Dim ReplaceSheet As Worksheet
Dim ReplaceRange As Range
Set ReplaceSheet = ThisWorkbook.Worksheets("Sheet1")
Set ReplaceRange = ReplaceSheet.Range("A2", ReplaceSheet.Cells(ReplaceSheet.Rows.Count, "A").End(xlUp))
ReplaceRange.Replace What:="!", Replacement:="", LookAt:=xlPart
ReplaceRange.Replace What:="-", Replacement:=" ", LookAt:=xlPartWith the above code, it doesn't matter if your data is in A2:A10, or A2:A1000, it will work on that data range. It basically looks at the bottom-most cell in that column and goes up until it finds data (the keyboard shortcut equivalent is, from the bottom of the sheet, press CTRL + Up Arrow). Then it uses that range with the Replace method.

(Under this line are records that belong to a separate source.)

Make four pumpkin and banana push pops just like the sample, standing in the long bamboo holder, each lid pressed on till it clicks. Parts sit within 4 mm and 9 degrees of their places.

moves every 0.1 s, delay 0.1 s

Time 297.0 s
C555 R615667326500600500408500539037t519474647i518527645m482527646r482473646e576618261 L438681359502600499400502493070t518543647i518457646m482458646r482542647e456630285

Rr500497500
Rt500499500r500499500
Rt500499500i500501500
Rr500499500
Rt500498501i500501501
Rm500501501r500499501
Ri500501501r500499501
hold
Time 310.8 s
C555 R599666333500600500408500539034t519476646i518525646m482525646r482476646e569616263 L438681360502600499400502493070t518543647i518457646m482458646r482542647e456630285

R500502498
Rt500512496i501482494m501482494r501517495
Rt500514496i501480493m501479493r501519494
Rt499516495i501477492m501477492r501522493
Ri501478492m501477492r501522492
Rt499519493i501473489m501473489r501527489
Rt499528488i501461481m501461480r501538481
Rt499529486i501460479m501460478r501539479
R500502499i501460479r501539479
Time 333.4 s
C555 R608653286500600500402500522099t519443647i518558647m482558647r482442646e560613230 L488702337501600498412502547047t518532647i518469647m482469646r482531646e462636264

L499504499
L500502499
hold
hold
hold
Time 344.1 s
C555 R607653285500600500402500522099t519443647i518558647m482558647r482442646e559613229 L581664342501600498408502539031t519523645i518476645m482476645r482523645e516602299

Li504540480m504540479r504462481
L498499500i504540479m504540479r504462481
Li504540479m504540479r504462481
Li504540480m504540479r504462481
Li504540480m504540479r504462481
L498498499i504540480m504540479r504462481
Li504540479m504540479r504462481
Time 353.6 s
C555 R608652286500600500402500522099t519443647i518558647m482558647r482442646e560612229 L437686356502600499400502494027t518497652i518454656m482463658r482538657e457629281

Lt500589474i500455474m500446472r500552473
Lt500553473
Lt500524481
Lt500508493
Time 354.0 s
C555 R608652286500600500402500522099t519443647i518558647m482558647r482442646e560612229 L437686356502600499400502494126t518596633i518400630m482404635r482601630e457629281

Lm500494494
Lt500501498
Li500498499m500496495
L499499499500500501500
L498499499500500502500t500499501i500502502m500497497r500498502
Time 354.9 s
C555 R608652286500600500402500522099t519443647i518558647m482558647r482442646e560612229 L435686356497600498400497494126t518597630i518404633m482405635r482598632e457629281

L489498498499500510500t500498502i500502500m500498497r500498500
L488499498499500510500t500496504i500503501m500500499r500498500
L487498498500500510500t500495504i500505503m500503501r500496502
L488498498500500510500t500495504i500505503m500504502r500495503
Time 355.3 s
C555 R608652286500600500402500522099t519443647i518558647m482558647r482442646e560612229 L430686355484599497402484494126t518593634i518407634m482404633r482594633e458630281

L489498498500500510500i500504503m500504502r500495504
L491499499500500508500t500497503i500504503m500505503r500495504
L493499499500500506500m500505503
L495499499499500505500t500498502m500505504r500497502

Another added benefit of using a variable (properly scoped) is you get intellisense on that object. Since I declared the variable of a Range type, when you type that variable name and press period, you see a drop-down list of all methods and properties associated with that object. Methods have the little green icon, properties have the little card with a hand on it. Methods do something, and may or may not take parameters passed to it (we're passing three parameters in the above code). Properties let us read (and sometimes write) data to that property. A property can be values (i.e. text, numbers, dates) or objects (i.e. Range, Shape, Worksheet, Workbook). And hence commenses your crash course into Object Oriented Programming (OOP)! :)
I don't mind answering any question you might have. Post away!